The exam is all about hands-on experience using
kubectl, you don’t have set up clusters this exam is all about development. During the exam, you’re allowed to have one tab open in your browser with the Kubernetes documentation. This is handy because you cannot know everything out of your head and if you forget something you can find it. To easily perform the exam, experience with the following software packages is required.
- Linux (basics understanding)
- BASH basic commands
cat, cp, mv
The exam consists of 19 questions you have to finish in 2 hours so time is your enemy. To quickly edit yaml files and using
kubectl I added the following VIM config to
~/.vimrc and enabled auto-completion for
kubectl (No more typo’s).
vim ~/.vimrc imap jj <Esc> syntax on set ts=2 set sts=2 set sw=2 set expandtab set nu # enable kubectl auto completion https://kubernetes.io/docs/tasks/tools/install-kubectl/#enable-kubectl-autocompletion
Because I already have experience using
kubectl I studied on Friday and Saturday evenings and took the exam on Sunday afternoon. To prepare for the exam questions I used the following resources:
Before applying a yaml definition always use the parameters
kubectl run [...] --dry-run=client -o yaml > <file.yaml>. This allows you to edit the yaml before creating the object. My routine consisted of the following:
- Run can also be replaced with
createbut this depends on the object you want to create.

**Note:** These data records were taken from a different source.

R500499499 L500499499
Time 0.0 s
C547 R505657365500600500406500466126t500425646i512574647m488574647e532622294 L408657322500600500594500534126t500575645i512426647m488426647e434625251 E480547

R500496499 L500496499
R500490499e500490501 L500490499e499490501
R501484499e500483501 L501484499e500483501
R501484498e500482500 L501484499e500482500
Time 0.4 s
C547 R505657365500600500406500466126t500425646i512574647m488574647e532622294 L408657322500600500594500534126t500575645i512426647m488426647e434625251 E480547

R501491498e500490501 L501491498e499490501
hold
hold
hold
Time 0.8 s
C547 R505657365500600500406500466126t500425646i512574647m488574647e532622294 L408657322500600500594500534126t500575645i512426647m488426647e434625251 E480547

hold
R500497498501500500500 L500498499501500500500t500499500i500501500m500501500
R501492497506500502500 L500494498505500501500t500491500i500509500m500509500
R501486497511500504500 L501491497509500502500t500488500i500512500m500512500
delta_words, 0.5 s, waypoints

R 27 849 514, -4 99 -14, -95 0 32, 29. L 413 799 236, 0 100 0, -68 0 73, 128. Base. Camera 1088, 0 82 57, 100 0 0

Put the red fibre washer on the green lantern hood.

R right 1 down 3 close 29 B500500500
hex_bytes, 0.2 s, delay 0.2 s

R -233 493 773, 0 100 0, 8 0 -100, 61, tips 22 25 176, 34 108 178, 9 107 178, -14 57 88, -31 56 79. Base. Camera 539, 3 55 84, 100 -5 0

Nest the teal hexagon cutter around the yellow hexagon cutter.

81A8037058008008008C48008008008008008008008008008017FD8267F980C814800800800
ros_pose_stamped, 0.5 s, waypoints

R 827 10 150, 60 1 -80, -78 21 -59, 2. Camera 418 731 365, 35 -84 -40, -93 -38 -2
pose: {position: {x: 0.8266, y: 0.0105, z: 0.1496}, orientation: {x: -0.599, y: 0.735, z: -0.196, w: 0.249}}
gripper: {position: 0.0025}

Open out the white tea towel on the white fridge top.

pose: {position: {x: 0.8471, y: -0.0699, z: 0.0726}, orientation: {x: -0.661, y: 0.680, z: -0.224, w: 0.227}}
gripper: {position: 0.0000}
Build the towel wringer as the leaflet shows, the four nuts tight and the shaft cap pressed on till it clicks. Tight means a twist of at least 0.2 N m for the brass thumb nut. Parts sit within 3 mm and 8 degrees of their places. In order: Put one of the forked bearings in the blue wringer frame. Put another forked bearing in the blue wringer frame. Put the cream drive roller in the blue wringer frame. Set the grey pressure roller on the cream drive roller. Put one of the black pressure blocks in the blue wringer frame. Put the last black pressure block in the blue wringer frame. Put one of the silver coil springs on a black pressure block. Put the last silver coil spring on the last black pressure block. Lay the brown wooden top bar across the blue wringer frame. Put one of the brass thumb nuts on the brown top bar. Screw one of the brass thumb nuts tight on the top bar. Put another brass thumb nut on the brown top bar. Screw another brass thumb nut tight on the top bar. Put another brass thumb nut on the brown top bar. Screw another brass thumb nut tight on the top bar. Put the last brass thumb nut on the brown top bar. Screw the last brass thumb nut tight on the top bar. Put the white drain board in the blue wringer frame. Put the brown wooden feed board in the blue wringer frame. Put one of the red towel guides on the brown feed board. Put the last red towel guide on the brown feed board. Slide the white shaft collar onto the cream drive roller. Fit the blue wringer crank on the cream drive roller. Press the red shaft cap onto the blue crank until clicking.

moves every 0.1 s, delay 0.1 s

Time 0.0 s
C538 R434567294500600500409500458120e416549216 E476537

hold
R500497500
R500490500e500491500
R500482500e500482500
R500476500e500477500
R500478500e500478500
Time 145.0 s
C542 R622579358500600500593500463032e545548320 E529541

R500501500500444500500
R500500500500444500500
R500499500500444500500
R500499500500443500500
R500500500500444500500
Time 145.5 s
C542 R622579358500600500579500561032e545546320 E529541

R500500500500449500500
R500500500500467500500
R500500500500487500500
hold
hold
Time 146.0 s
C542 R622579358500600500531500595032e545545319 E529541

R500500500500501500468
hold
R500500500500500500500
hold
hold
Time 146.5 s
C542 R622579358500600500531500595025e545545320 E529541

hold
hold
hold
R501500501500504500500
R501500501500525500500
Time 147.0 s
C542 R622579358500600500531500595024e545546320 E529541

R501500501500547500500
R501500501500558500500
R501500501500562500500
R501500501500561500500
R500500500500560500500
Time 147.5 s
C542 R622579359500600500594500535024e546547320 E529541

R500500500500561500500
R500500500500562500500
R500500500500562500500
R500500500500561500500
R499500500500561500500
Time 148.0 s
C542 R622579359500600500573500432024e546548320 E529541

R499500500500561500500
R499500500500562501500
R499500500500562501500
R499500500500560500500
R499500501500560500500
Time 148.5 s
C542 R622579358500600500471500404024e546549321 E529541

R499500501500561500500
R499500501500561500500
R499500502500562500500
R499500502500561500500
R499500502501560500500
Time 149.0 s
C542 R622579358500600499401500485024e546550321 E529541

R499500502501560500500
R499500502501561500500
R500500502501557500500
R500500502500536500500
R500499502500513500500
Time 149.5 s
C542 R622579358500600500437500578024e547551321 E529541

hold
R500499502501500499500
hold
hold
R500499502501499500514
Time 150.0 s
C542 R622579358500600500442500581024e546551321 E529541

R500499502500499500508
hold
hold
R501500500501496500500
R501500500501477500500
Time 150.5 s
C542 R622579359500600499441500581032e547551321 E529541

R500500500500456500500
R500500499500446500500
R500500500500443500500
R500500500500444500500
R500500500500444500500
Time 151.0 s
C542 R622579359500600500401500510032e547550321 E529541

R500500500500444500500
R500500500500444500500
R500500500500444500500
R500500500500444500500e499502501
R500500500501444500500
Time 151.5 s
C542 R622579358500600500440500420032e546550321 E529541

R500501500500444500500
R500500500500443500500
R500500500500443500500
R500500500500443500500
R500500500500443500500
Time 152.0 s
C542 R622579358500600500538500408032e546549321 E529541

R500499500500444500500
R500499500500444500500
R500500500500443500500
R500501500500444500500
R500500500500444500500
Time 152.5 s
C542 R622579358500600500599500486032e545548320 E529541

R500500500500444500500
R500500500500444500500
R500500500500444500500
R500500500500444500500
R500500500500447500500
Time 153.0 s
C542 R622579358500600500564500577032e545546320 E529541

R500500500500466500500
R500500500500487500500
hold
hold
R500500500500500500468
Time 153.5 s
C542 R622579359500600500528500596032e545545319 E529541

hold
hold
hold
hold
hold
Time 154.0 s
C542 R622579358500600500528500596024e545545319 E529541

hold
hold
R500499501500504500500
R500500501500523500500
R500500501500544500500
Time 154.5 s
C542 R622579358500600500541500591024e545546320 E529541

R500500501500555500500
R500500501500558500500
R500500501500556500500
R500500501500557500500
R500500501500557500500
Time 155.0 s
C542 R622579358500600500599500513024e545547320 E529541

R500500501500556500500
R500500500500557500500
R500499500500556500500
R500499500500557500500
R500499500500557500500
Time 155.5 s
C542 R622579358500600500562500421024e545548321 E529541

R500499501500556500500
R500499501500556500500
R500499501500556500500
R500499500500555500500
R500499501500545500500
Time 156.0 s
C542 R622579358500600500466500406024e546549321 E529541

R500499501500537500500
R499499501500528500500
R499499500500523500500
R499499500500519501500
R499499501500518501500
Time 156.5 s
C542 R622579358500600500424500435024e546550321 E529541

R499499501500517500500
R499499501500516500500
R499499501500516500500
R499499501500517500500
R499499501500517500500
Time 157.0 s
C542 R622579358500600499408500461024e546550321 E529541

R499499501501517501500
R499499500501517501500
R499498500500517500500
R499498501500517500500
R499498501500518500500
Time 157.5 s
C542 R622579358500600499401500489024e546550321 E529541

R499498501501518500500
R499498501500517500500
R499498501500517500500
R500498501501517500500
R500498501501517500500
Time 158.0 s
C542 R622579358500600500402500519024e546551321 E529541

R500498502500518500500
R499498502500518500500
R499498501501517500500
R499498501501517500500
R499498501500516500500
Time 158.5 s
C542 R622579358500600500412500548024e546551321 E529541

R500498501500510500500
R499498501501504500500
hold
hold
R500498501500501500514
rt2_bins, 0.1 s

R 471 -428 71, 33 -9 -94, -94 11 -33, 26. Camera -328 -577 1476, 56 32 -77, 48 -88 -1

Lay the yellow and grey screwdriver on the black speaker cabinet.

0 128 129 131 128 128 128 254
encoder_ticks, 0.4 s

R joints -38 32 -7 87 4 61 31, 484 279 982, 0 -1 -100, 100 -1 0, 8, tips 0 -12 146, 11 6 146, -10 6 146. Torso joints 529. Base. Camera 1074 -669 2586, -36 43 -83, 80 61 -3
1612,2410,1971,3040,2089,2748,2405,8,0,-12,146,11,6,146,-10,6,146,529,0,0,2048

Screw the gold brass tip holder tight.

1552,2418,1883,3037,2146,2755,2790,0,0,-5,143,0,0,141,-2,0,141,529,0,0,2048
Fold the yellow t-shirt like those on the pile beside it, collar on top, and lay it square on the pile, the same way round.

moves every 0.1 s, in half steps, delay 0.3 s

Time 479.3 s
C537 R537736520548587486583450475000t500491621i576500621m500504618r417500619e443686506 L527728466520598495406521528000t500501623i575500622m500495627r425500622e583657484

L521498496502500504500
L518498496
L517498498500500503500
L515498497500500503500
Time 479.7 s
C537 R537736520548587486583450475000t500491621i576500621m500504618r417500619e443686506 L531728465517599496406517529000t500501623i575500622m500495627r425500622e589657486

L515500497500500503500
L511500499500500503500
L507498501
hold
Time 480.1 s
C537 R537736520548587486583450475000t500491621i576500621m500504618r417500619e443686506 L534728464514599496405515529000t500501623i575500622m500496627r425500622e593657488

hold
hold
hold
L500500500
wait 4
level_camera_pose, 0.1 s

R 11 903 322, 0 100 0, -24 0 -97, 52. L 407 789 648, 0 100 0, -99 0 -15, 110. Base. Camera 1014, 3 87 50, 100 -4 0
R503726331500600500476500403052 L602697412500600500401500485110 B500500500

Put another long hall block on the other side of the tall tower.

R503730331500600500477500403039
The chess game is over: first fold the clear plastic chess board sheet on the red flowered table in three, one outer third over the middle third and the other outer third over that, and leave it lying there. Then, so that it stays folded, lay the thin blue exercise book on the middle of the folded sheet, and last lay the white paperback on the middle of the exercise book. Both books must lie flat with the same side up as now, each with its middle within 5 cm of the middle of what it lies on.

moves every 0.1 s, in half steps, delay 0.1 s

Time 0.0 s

kubectl run <name> --image <name> <paramaters> --dry-run=client -o yaml > <file>.yaml
- Edit the object based on the question.
- Check if it works
kubectl create -f <file>.yaml --dry-run=client
kubectl create -f <file>.yaml
- Check if resource is created succesfully.
kubectl logs <pod-name>,
kubectl get <pod/deployment/job/cronjob> <pod-name,
kubectl describe <pod/deployment/job/cronjob> <name>
Different Kubernetes versions
After finishing the exam I almost thought I made a mistake. Almost every resource you find online about this exam uses the following command to create a pod.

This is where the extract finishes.